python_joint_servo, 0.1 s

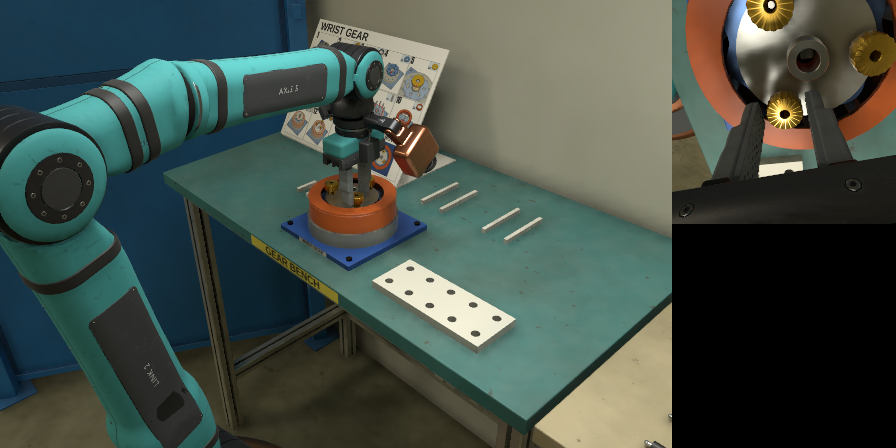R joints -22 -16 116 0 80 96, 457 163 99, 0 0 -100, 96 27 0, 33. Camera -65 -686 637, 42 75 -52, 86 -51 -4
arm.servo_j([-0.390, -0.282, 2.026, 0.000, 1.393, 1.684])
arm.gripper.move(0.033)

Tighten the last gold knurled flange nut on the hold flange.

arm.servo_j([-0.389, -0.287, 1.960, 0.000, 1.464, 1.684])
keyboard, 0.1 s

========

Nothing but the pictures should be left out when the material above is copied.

python_joint_servo, 0.1 s

R joints -22 -16 116 0 80 96, 457 163 99, 0 0 -100, 96 27 0, 33. Camera -65 -686 637, 42 75 -52, 86 -51 -4
arm.servo_j([-0.390, -0.282, 2.026, 0.000, 1.393, 1.684])
arm.gripper.move(0.033)

Tighten the last gold knurled flange nut on the hold flange.

arm.servo_j([-0.389, -0.287, 1.960, 0.000, 1.464, 1.684])
keyboard, 0.1 s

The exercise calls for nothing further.